Speaking of target audiences, here’s reality TV producer Priyanka Kochhar on show formats that work and show formats that don’t: “Beauty and the Geek might have been popular in America but the same show failed in India because it couldn’t cater to an audience that wants masala and gossip in reality shows. Bigg Boss, on the other hand, rakes in higher revenues than Big Brother because it stimulates the audience’s mind with some much-needed juice.”

Now you know why, when deciding the format or the flow of a production-based show, one has to be very clear whose addiction one is feeding. If the TG, or target group, is “15 to 24”, it’s not the metro youngsters that we are cashing in on. It’s those kids in Kanpur, Noida, Nagpur, and Lucknow who come into the picture. Would they prefer Shah Rukh over Shahid, or Hrithik over Ranbir…ohhh! It’s a never-ending debate. Simi Chandoke, editor-in-chief of Lifestyle and Society at Times Television Network justifies this stance: “It’s only your TG that matters; it’s better to be honest with your viewers and readers than with the celebrity you interview.”

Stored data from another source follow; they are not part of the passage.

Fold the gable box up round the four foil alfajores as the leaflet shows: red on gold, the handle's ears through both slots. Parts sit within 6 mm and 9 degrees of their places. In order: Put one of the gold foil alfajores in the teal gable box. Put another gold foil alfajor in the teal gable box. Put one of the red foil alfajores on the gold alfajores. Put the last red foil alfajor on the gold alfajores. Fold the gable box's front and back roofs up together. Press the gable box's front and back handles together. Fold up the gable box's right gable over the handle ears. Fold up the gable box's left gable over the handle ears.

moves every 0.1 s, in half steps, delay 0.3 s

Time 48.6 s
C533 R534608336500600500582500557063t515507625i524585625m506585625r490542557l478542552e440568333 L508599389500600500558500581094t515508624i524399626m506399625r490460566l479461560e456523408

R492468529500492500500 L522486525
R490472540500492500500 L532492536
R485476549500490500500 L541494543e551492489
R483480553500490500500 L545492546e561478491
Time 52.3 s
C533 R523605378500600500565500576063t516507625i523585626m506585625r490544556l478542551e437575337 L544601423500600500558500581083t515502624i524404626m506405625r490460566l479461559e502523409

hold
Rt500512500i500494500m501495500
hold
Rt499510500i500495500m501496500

So, as I come to the end of my day and this article, I would say that no matter how difficult it is to cope with the incessant demands made on your time, you have to realise that your life in entertainment television is very different from that of your friends in other sections of the television industry. I believe they have a life, while we, apparently, slave to make space for the living. Competition is tough, there is always someone waiting outside the door to take your chair and maybe do the same work even better. And the pay sucks at my level!


Then why do I still do what I do?

Because when I go off to sleep for the few hours I can manage to, I have a smile on my face, a smile which comes from knowing that the day was well-spent! Even if I am not saving lives, thousands of Bollywood lovers actually look forward to MY show. Even if I am not Kareena Kapoor, I am a celebrity in my own little world no other job gives you that kind of status. In my own way, I am changing the lives of dreamy-eyed youngsters in this country and that is no small achievement and no small responsibility.

And, for the Parthian shot, here are a few things I have learnt from experience: If you want to enjoy what you do be different, wear a T-shirt to a formal meeting, chew gum (and people’s brains), laugh aloud and gossip in whispers, indulge in small talk, call in sick when the Oscars are on, sleep with your eyes wide open in meetings, and never ever cheat where work is concerned.